4.6.5 Automated Carving Tools

In a real investigation with terabytes of data, manual carving is too slow. We rely on automated carving tools to scan the drive and extract files based on known headers.

Foremost & Scalpel (CLI)

  • Foremost: Originally developed by the U.S. Air Force. It scans the drive for headers/footers. It is simple but effective.
  • Scalpel: A faster, more memory-efficient rewrite of Foremost. It uses a configuration file (scalpel.conf) where you must uncomment the file types you want to recover.

PhotoRec

  • Overview: Despite the name, PhotoRec recovers video, documents, and archives, not just photos. It ignores the file system entirely and goes after the underlying data.
  • Pros: It is free, open-source, and arguably the most powerful carver for damaged drives.
  • Cons: It recovers files with generic names (e.g., f00134.jpg, f00135.jpg). It cannot recover the original filename or directory structure, leaving the investigator to manually sort through thousands of files.

Autopsy & Recuva (GUI)

  • Autopsy: The premier open-source forensic suite. It has built-in carving modules (using PhotoRec in the background) that run automatically during "Ingest."
  • Recuva: A user-friendly tool by Piriform (creators of CCleaner). While less "forensically sound" than CLI tools (as it installs directly to the host), it is excellent for quick triage or non-criminal recovery tasks.

4.7 Real-World Case Study: The BTK Killer

The concepts of file systems and metadata recovery are not just academic; they catch serial killers.

The Case: Dennis Rader, known as the BTK (Bind, Torture, Kill) strangler, terrorized Kansas for decades. He went dormant for years but resurfaced in 2004 to taunt the police. He sent a package to a local TV station containing a 1.44MB Floppy Disk.
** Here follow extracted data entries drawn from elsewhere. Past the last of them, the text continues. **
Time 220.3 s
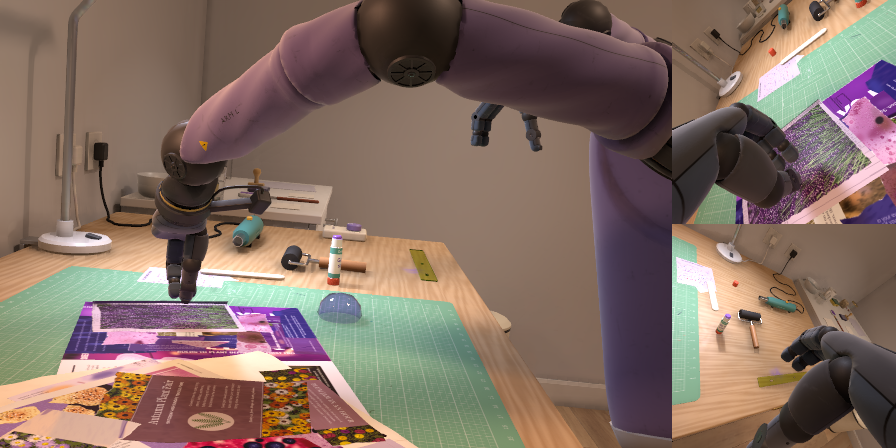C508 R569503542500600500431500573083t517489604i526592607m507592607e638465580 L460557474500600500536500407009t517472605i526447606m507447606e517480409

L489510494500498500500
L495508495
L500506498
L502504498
The Inquiry: Rader had asked the police in a letter, "Can I be traced on a floppy disk?" The police, via a newspaper ad, lied and said "No."

The Evidence: Rader saved a Microsoft Word document to the floppy disk. He thought he had deleted his personal information from the document. However, forensic analysts examined the Metadata embedded within the Word document itself (not just the file system).
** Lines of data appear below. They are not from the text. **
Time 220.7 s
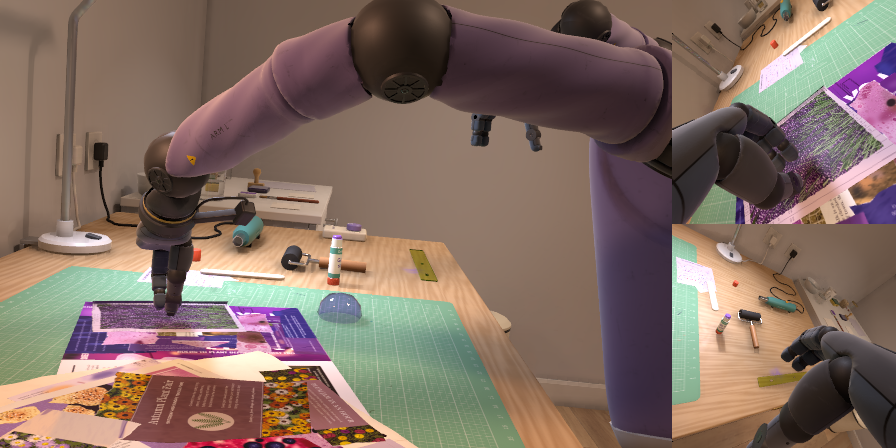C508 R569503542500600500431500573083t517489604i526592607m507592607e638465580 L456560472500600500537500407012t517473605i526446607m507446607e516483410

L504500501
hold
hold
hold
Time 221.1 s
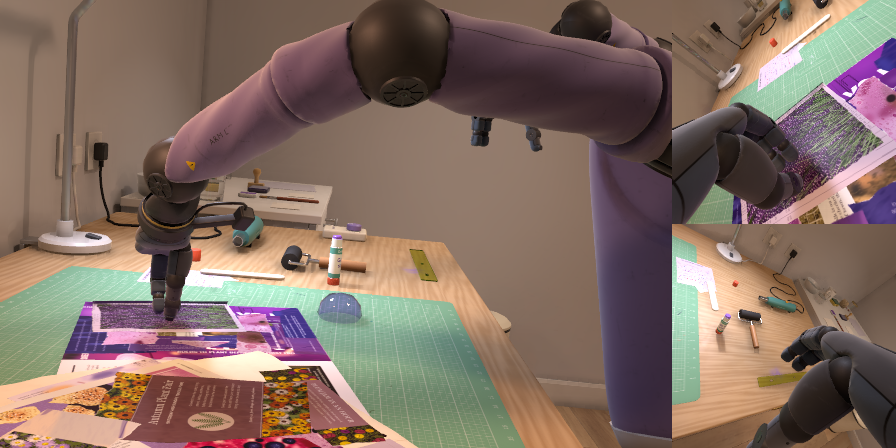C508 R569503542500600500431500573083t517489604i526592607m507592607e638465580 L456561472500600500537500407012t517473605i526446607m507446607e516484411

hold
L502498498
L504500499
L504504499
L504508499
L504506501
  • Recovery: The metadata revealed the document was last saved by a user named "Dennis."
  • Association: It also showed the software was registered to the "Christ Lutheran Church."
  • The Catch: Police found that Dennis Rader was the president of the church council. This digital breadcrumb led directly to his arrest and confession.
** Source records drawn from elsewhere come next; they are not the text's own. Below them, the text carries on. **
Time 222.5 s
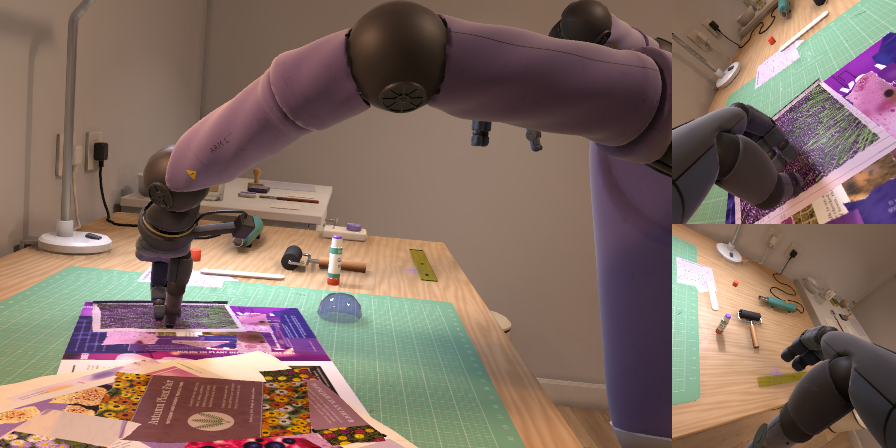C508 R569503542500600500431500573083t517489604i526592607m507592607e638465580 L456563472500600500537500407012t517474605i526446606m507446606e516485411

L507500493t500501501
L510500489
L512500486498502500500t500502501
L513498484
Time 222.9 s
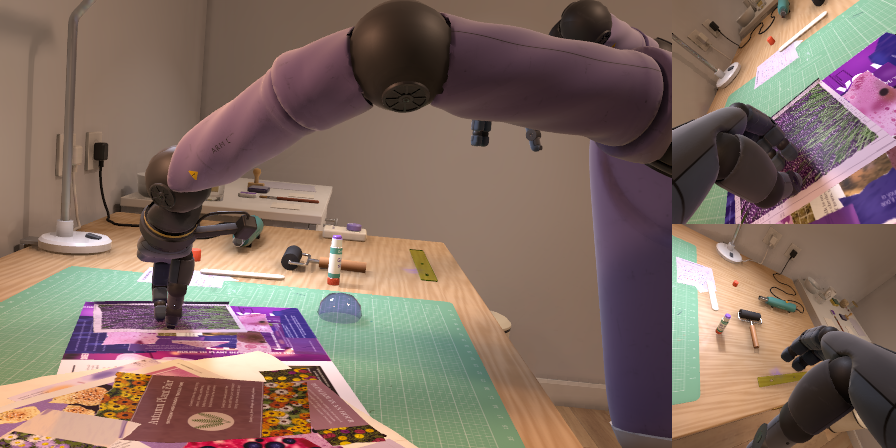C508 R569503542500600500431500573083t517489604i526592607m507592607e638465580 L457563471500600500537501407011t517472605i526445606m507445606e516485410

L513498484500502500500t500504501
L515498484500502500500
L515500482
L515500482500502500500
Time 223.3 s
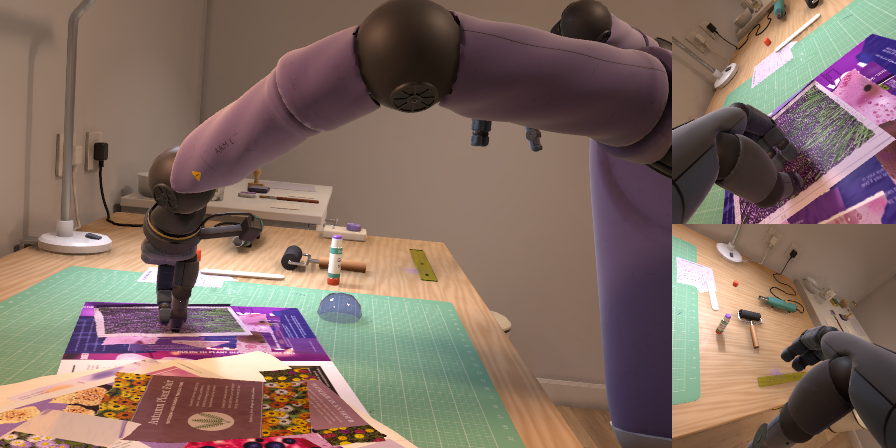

This case illustrates that "deletion" is rarely complete and that metadata often tells a story the user never intended to share.


4.8 Summary

This week, we moved away from abstract legal theories and engaged directly with the raw data. You learned that computers are inefficient; they allocate storage in fixed buckets (clusters) that create gaps (slack space) where evidence can hide. You also learned that the file system (NTFS) is essentially a database (MFT) that tracks these files using complex attributes like $DATA.

We explored the lifecycle of deletion—from the $I and $R files of the Recycle Bin to the ultimate persistence of data in Unallocated Space. Finally, you learned to use manual and automated carving techniques to resurrect this data, understanding that even a floppy disk from a serial killer can hold the metadata needed to solve a 30-year-old cold case.

In the next chapter, we will begin Phase 2 of the course: Windows Forensics, starting with the complex nervous system of the OS—the Windows Registry.


Key Terms Checklist

  • Bit / Byte / Nibble: The units of digital data.
  • Hexadecimal: Base-16 numbering system used to represent binary data.
  • Cluster vs. Sector: The difference between logical allocation and physical storage.
  • MBR vs. GPT: Legacy vs. Modern partition tables.
  • MFT (Master File Table): The database that tracks all files in NTFS.
  • $I and $R Files: Metadata and Data files created by the Windows Recycle Bin.
  • Resident Data: Small files stored directly inside the MFT record.
  • Slack Space: Data remaining in the unused portion of a cluster.
  • Magic Bytes: Hex signatures identifying file types (e.g., FF D8 for JPEG).
  • Fragmentation: When a file is broken into non-contiguous clusters, complicating recovery.
  • File Carving: Recovering files based on headers/footers rather than file system metadata.